Why it works: The heap guarantees that the tuple with the highest rating (and lexicographically smallest name for ties) is always near the top. Lazy deletion ensures we do not waste time removing outdated entries, while the authoritative foodToRating map guarantees correctness.

Python Solution

from typing import List
import heapq

class FoodRatings:

    def __init__(self, foods: List[str], cuisines: List[str], ratings: List[int]):
        self.foodToCuisine = {}
        self.foodToRating = {}
        self.cuisineHeap = {}

        for food, cuisine, rating in zip(foods, cuisines, ratings):
            self.foodToCuisine[food] = cuisine
            self.foodToRating[food] = rating
            if cuisine not in self.cuisineHeap:
                self.cuisineHeap[cuisine] = []
            heapq.heappush(self.cuisineHeap[cuisine], (-rating, food))

    def changeRating(self, food: str, newRating: int) -> None:
        cuisine = self.foodToCuisine[food]
        self.foodToRating[food] = newRating
        heapq.heappush(self.cuisineHeap[cuisine], (-newRating, food))

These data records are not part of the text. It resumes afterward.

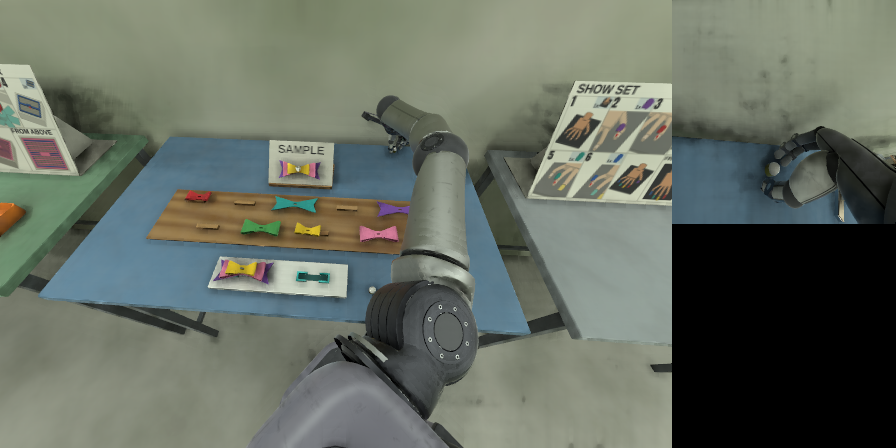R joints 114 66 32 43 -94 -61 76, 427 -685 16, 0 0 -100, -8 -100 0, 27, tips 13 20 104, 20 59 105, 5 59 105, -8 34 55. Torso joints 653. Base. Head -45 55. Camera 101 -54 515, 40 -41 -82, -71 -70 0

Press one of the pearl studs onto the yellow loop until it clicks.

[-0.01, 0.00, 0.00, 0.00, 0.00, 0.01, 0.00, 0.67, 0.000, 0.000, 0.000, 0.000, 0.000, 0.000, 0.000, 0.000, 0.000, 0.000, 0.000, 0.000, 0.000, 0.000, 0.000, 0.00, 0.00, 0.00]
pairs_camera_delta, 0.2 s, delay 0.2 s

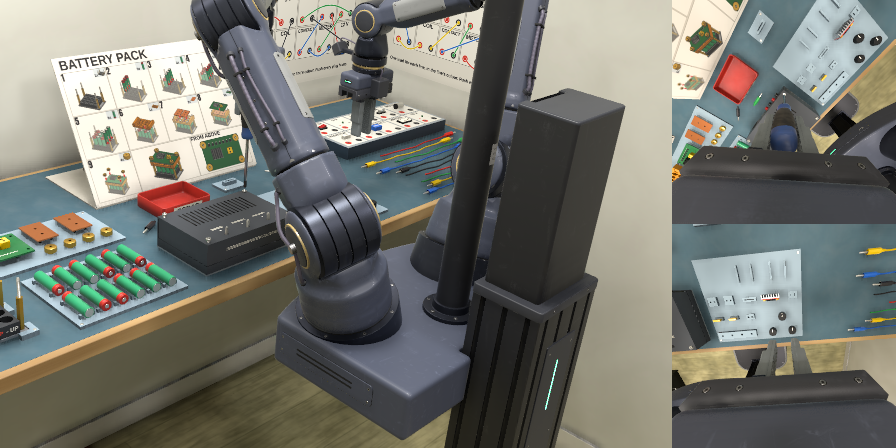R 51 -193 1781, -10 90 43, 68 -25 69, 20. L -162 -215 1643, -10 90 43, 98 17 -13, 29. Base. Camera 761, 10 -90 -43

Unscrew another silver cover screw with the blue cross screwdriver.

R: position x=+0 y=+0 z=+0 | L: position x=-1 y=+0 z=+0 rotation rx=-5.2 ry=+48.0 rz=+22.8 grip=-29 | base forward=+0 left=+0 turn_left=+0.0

    def highestRated(self, cuisine: str) -> str:
        heap = self.cuisineHeap[cuisine]
        while True:
            rating, food = heap[0]
            if -rating == self.foodToRating[food]:
                return food
            heapq.heappop(heap)

This implementation maintains a separate heap per cuisine for fast retrieval of the highest-rated food. Changing ratings is done by adding new entries, while outdated entries are lazily removed when querying.

Go Solution

package main

import (
    "container/heap"
)

type FoodEntry struct {
    rating int
    name   string
}

type FoodHeap []FoodEntry

func (h FoodHeap) Len() int { return len(h) }
func (h FoodHeap) Less(i, j int) bool {
    if h[i].rating == h[j].rating {
        return h[i].name < h[j].name
    }
    return h[i].rating > h[j].rating
}
func (h FoodHeap) Swap(i, j int) { h[i], h[j] = h[j], h[i] }

func (h *FoodHeap) Push(x any) { *h = append(*h, x.(FoodEntry)) }
func (h *FoodHeap) Pop() any {
    old := *h
    n := len(old)
    item := old[n-1]
    *h = old[:n-1]
    return item
}

type FoodRatings struct {
    foodToCuisine map[string]string
    foodToRating  map[string]int
    cuisineHeap   map[string]*FoodHeap
}

func Constructor(foods []string, cuisines []string, ratings []int) FoodRatings {
    fr := FoodRatings{
        foodToCuisine: make(map[string]string),
        foodToRating:  make(map[string]int),
        cuisineHeap:   make(map[string]*FoodHeap),
    }
    for i := range foods {
        food, cuisine, rating := foods[i], cuisines[i], ratings[i]
        fr.foodToCuisine[food] = cuisine
        fr.foodToRating[food] = rating
        if _, exists := fr.cuisineHeap[cuisine]; !exists {
            h := &FoodHeap{}
            heap.Init(h)
            fr.cuisineHeap[cuisine] = h
        }
        heap.Push(fr.cuisineHeap[cuisine], FoodEntry{rating, food})
    }
    return fr
}

func (fr *FoodRatings) ChangeRating(food string, newRating int) {
    cuisine := fr.foodToCuisine[food]
    fr.foodToRating[food] = newRating
    heap.Push(fr.cuisineHeap[cuisine], FoodEntry{newRating, food})
}

func (fr *FoodRatings) HighestRated(cuisine string) string {
    h := fr.cuisineHeap[cuisine]
    for {
        top := (*h)[0]
        if fr.foodToRating[top.name] == top.rating {
            return top.name
        }
        heap.Pop(h)
    }
}

Go implementation uses a custom FoodHeap type with a max-heap property, maintaining the same lazy deletion logic as in Python.

Worked Examples

Initial State:

Food Cuisine Rating Heap Entry
kimchi korean 9 (-9, kimchi)
miso japanese 12 (-12, miso)
sushi japanese 8 (-8, sushi)
moussaka greek 15 (-15, moussaka)
ramen japanese 14 (-14, ramen)
bulgogi korean 7 (-7, bulgogi)
  1. highestRated("korean") returns kimchi.
  2. highestRated("japanese") returns ramen.
  3. changeRating("sushi", 16) updates sushi; heap now contains (-16, sushi).
  4. highestRated("japanese") returns sushi.
  5. changeRating("ramen", 16) updates ramen; heap now has (-16, sushi) and (-16, ramen).